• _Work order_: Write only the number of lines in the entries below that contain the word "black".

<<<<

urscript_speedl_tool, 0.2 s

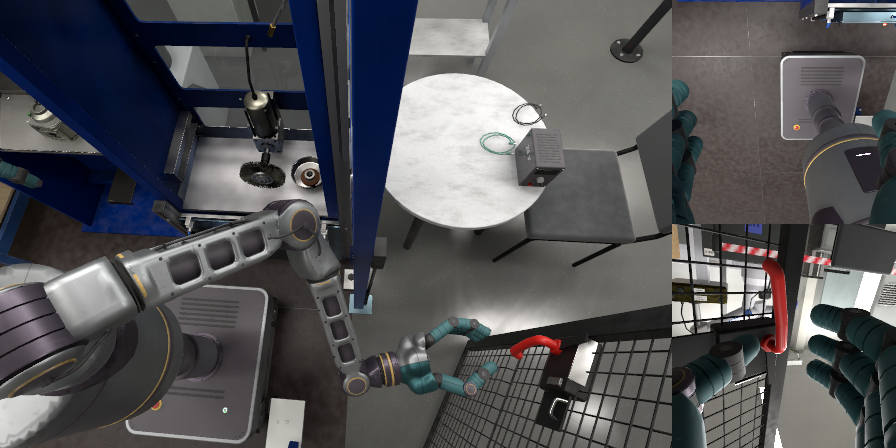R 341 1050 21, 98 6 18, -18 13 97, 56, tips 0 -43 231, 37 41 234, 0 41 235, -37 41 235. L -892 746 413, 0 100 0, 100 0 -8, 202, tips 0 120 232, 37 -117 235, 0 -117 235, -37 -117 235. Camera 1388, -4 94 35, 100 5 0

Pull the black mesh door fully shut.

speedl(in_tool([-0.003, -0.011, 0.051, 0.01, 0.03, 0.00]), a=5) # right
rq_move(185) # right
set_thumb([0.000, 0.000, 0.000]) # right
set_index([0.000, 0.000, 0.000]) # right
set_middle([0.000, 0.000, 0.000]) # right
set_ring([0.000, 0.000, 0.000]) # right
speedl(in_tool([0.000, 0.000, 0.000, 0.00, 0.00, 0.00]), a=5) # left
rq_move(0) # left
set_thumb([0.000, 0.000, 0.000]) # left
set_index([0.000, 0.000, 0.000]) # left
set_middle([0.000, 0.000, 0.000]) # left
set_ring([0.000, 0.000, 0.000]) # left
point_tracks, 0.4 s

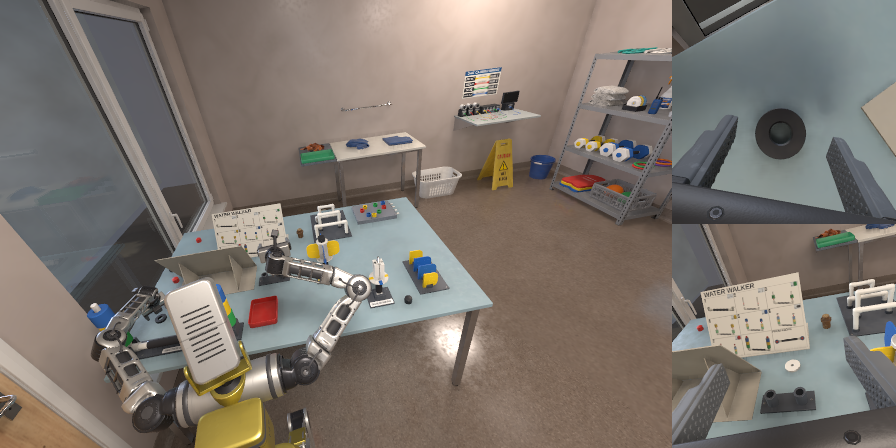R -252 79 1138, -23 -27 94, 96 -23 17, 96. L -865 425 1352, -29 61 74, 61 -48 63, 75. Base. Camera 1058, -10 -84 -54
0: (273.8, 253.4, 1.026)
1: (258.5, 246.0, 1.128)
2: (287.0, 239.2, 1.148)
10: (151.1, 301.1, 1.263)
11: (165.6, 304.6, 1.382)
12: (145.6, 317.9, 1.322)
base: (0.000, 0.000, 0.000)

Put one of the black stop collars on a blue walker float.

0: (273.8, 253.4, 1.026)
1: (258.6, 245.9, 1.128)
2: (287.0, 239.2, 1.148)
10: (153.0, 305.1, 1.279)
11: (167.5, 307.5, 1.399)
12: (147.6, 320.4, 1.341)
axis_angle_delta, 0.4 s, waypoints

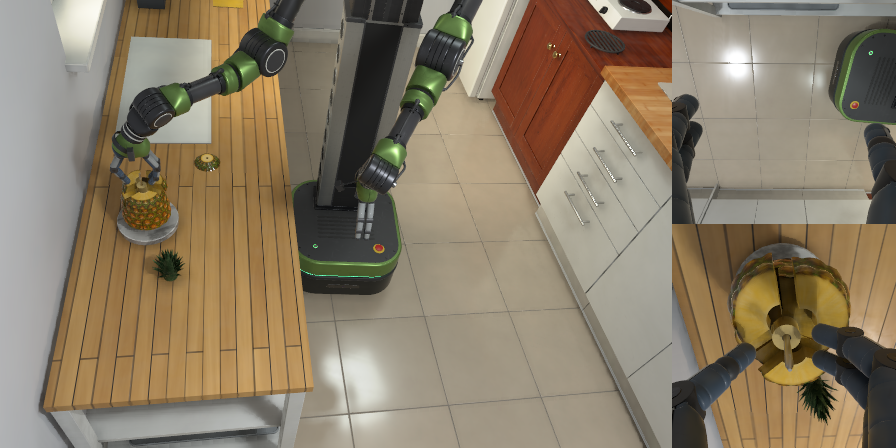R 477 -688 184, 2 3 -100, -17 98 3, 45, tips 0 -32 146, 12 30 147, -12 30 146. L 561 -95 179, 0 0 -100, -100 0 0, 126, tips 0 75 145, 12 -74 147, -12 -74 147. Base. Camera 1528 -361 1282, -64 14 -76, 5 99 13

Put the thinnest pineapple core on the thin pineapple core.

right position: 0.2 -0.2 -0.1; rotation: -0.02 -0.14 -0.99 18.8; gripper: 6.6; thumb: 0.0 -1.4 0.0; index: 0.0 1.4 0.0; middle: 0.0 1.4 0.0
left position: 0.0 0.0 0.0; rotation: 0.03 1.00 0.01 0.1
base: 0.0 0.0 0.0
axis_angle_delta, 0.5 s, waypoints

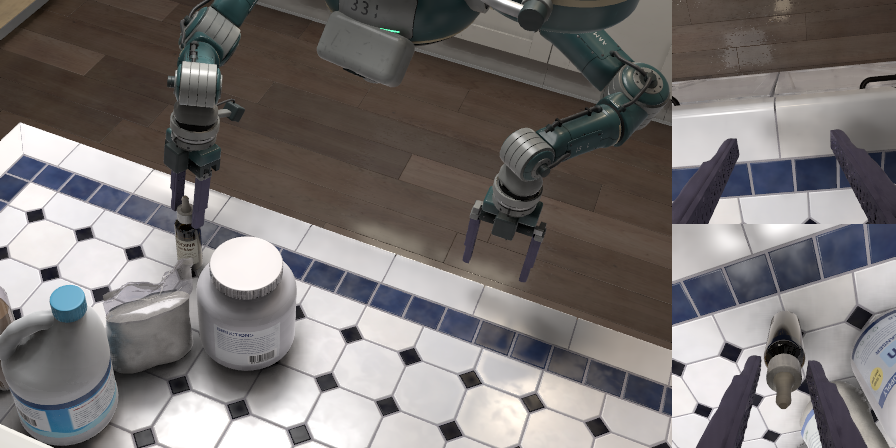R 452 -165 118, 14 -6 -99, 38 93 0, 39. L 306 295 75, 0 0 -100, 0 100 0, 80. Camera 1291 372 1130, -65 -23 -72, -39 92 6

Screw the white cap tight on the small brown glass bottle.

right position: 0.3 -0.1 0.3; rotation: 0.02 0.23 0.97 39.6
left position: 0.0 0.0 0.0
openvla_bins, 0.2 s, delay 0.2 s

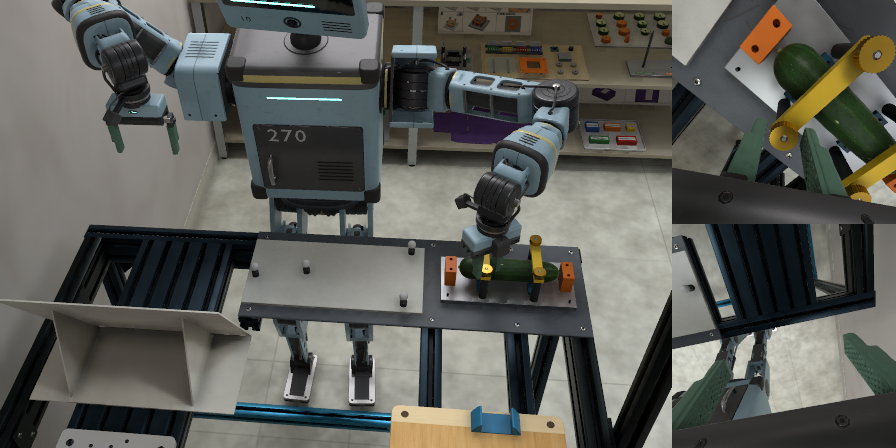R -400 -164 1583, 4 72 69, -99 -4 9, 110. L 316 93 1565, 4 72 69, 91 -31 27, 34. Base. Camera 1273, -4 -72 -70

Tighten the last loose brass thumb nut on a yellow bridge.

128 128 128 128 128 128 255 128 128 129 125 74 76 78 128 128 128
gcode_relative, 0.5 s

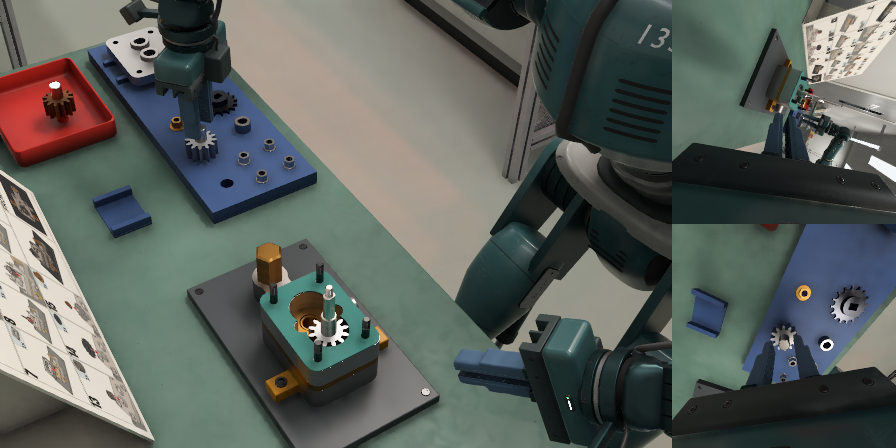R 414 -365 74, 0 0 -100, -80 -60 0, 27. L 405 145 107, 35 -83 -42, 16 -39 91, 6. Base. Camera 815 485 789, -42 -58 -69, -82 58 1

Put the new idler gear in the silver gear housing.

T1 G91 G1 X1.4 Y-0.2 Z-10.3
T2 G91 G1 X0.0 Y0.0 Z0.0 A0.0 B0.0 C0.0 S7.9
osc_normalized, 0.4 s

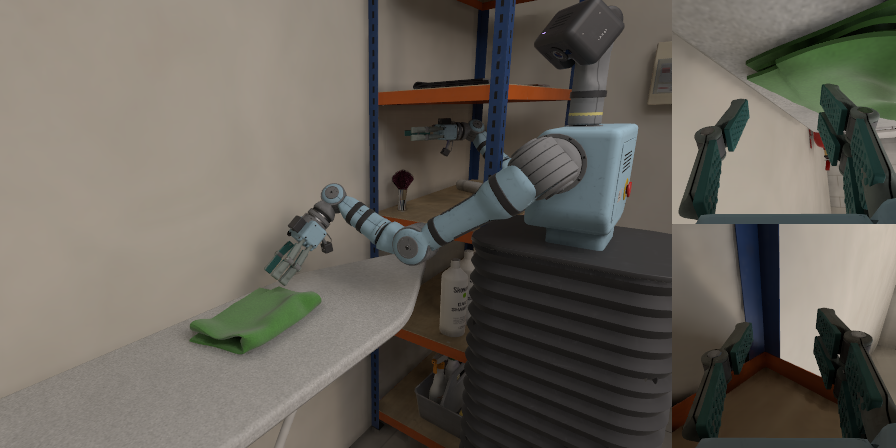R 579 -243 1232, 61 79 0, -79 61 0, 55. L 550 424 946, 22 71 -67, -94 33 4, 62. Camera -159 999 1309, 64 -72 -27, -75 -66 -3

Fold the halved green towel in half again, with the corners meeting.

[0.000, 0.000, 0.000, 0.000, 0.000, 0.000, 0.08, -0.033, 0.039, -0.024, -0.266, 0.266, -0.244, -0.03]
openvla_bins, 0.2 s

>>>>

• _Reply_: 2